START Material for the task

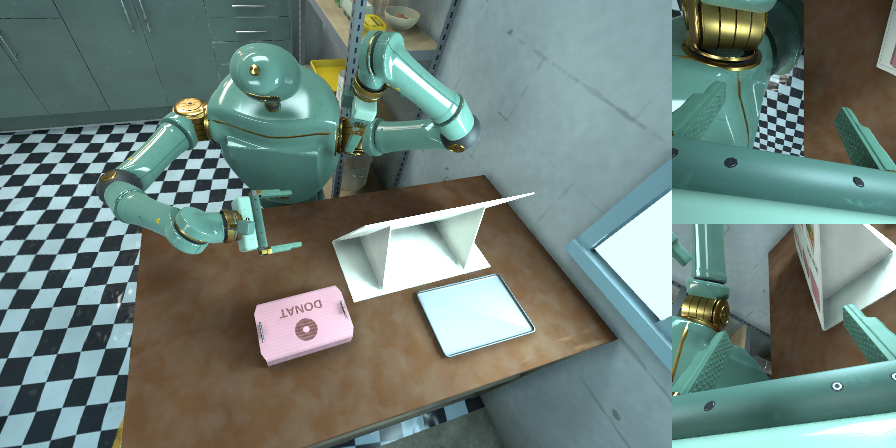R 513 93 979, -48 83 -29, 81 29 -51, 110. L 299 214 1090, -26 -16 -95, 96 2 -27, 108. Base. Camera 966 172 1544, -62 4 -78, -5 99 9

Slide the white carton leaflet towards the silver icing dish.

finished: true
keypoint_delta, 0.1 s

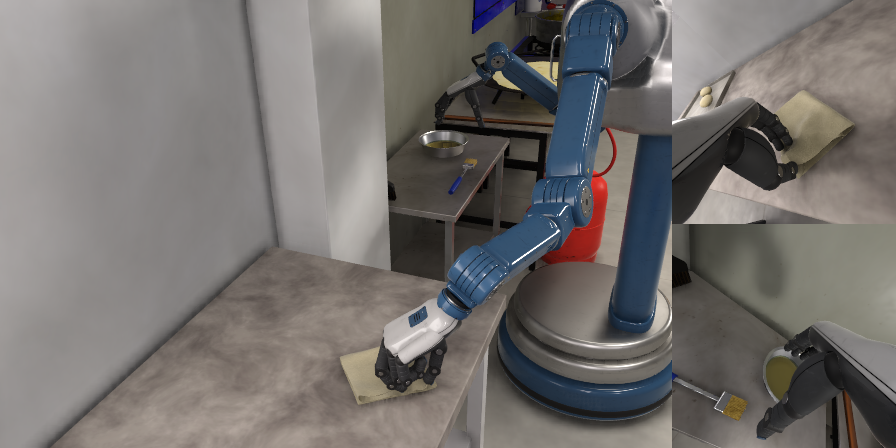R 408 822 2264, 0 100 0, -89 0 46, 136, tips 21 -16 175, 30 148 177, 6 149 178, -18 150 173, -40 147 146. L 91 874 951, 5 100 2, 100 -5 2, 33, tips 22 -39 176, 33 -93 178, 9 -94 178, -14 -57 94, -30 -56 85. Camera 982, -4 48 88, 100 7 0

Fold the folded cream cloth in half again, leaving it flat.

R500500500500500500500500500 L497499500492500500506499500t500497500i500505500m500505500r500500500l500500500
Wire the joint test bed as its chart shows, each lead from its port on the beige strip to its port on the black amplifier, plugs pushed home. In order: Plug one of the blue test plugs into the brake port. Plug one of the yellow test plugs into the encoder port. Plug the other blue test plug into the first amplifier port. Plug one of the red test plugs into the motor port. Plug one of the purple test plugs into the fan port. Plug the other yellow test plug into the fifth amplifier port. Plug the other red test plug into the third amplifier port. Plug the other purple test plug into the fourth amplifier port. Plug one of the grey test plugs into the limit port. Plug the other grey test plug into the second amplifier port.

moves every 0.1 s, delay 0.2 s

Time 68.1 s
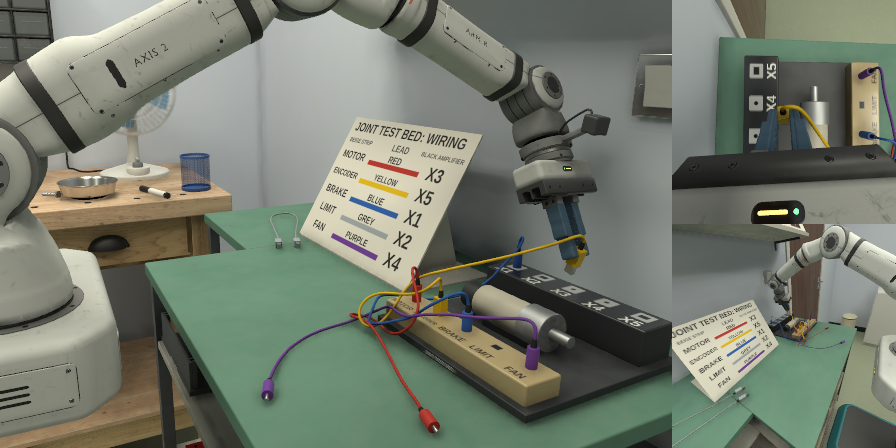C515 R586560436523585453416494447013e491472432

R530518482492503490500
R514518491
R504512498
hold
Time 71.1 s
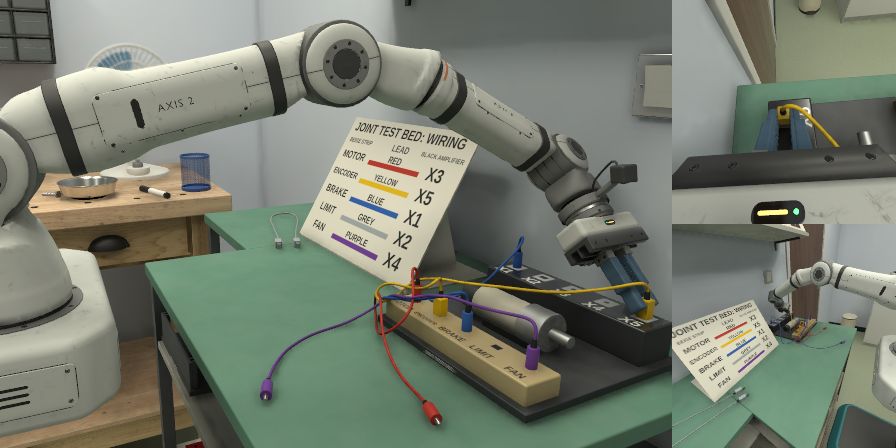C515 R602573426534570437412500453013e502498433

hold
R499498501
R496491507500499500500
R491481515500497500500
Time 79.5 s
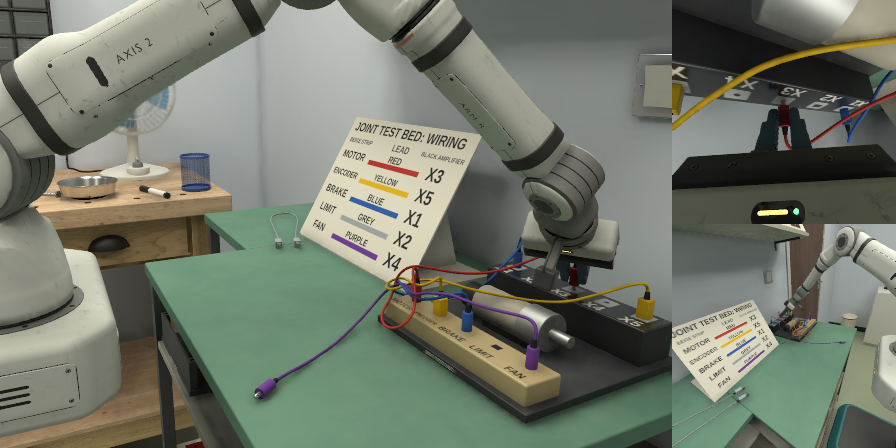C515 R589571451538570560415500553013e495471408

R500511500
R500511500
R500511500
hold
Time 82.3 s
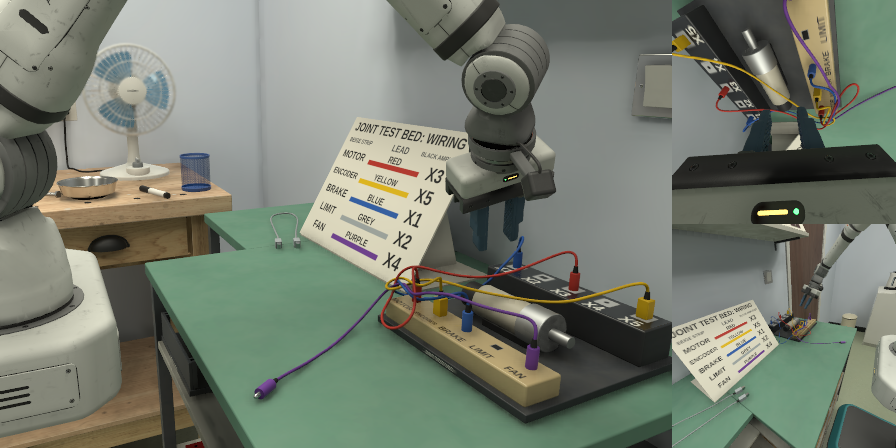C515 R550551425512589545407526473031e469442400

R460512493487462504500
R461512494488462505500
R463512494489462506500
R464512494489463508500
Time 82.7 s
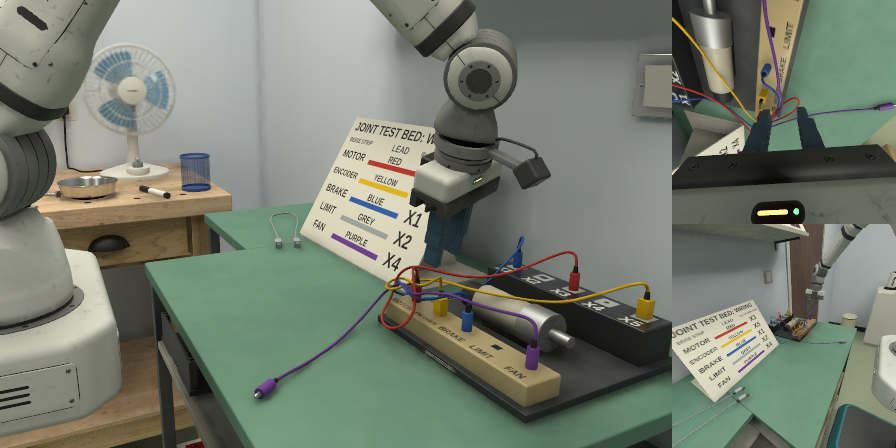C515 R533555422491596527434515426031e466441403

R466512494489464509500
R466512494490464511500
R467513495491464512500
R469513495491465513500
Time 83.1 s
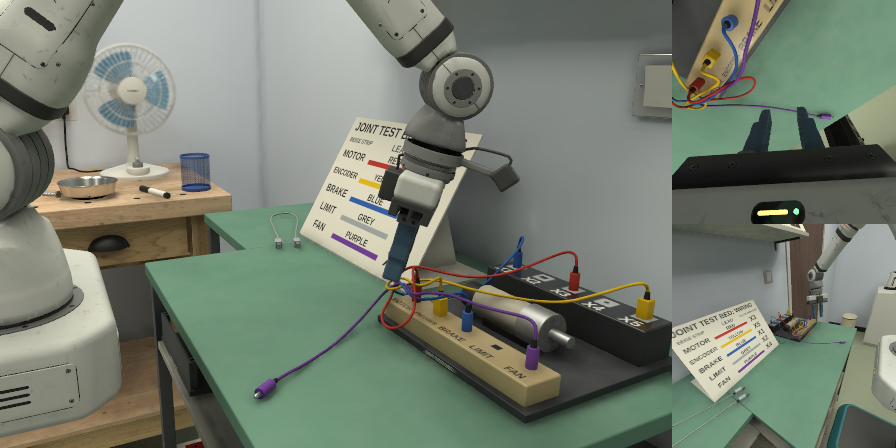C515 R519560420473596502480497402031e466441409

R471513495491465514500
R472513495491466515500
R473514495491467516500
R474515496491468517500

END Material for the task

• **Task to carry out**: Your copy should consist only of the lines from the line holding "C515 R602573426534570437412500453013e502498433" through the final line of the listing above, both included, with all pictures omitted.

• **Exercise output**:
C515 R602573426534570437412500453013e502498433

hold
R499498501
R496491507500499500500
R491481515500497500500
Time 79.5 s
C515 R589571451538570560415500553013e495471408

R500511500
R500511500
R500511500
hold
Time 82.3 s
C515 R550551425512589545407526473031e469442400

R460512493487462504500
R461512494488462505500
R463512494489462506500
R464512494489463508500
Time 82.7 s
C515 R533555422491596527434515426031e466441403

R466512494489464509500
R466512494490464511500
R467513495491464512500
R469513495491465513500
Time 83.1 s
C515 R519560420473596502480497402031e466441409

R471513495491465514500
R472513495491466515500
R473514495491467516500
R474515496491468517500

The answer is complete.